Create multi-strand system for mrDNA simulations

[FionaSander]

The final aim is to have a system of several strands which are not connected with each other. Each strand is made up of several doublestranded and singlestranded sections (script)

1. A system of one strand of dsDNA and ssDNA sections is created with drawNA

2. The drawNA system is written into oxDNA files (.conf, .top)

3. The oxDNA files are converted to .pdb file format for use in mrDNA simulation

4. The strand is used for a short coarse-grained simulation in mrdna.

5. The .pdb output file from this initial simulation is converted back into oxDNA files and read back into drawNA

6. The strand is then added to the mother system (this will be the multi-strand system)

7. The simulated strand is copied and shifted in space, converted to oxDNA files and .pdb file format to be read into mrDNA for a short simulation

steps 4 -7 are repeated until x number of strands are described in the mother system.

8. The mother system is the final system of interest and will be simulated with mrDNA (conversion to oxDNA and .pdb file format first).
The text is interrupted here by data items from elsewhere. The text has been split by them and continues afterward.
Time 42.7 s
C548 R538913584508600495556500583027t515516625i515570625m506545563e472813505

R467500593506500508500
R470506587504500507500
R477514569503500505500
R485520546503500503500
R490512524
ISSUE: Addition of strands to mother system. It looks like the strands are not added properly to the system (even just one strand). There might be the need for an additional script for addition of strands into one new mother system.
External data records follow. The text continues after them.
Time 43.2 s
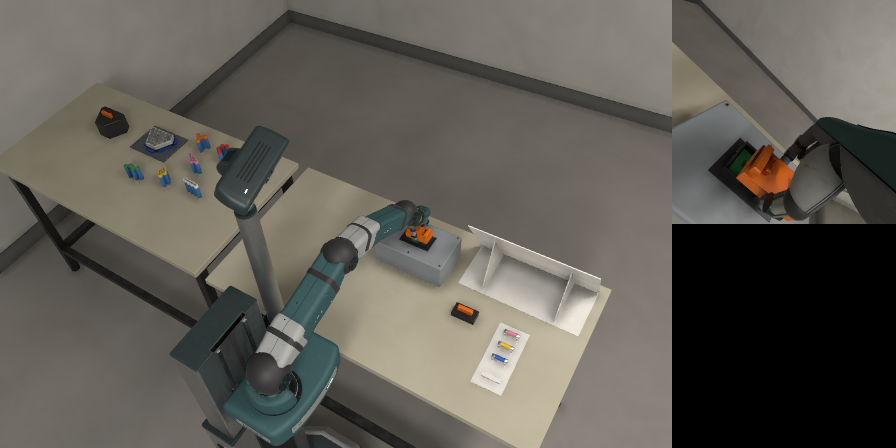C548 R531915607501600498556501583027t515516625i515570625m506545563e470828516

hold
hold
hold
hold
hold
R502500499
One strand system without reading into a mother system (works well) - (displayed with ovito and vmd):

One strand system with reading into mother system as a starting point for a multi-strand system - (displayed with ovito and vmd):

[debeshmandal]

@FionaSander I have a question:

Is there a chance the the strand leaves the periodic box during the simulation?

[FionaSander]

@debeshmandal - It definitely looks like there might be some issue with the box size. However, when I run the same system of one strand with the working script I don't get any box size issues. I compared the .conf files of the standard system with the mother system and they are not equal even though they should be when I'm only trying to insert one strand into the mother system.

Do you think this has something to do with how I import the .pdb output from mrdna back into drawNA?

[debeshmandal]

In lines 149-151

#Convert oxDNA output files to .pdb input file format to run mrdna on them
subprocess.call(
     "bash -c \"source ~/.bashrc && module load CUDA && cd {} && python3 /home/fiona/tacoxDNA-python3/src/oxDNA_PDB.py oxdna.turns.top oxdna.turns.conf 35\"".format(file_path), shell=True)

Check that the PDB outputted is in the 3'-5' direction - I think that it is more likely the other way around

[debeshmandal]

If the direction is wrong, it will completed break your system because the nucleotides will want to completely reorient themselves

[debeshmandal]

Let me try and write some pseudo code to track the best algorithm for doing this:

# Fiona Code

DELTA = np.array([0., 5., 0.])
TEMPLATE = 'main.{}'
N = 10
SIMULATIONS = range(1, N)

predefined_functions:
    generate_system
    convert_to_pdb
    run_simulation
    read_pdb
    translate_system

clone_system = generate_system()
clone_name = TEMPLATE.format(0)
clone_pdb = f'{clone_name}.pdb'
system.write_oxDNA(clone_name)
convert_to_pdb(system, fname=clone_pdb)

for i in SIMULATIONS:

    new_name = TEMPLATE.format(i)
    new_pdb = f'{new_name}.pdb'

    run_simulation(clone_pdb, new_pdb)

    # use predefined new_* to define filenames and then import
    # this overwrites the previously defined clone_* variables
    clone_name = new_name
    clone_pdb = new_pdb
    clone_system = read_pdb(clone_pdb)

    # do things with the clone system
    translate_system(clone_system, DELTA)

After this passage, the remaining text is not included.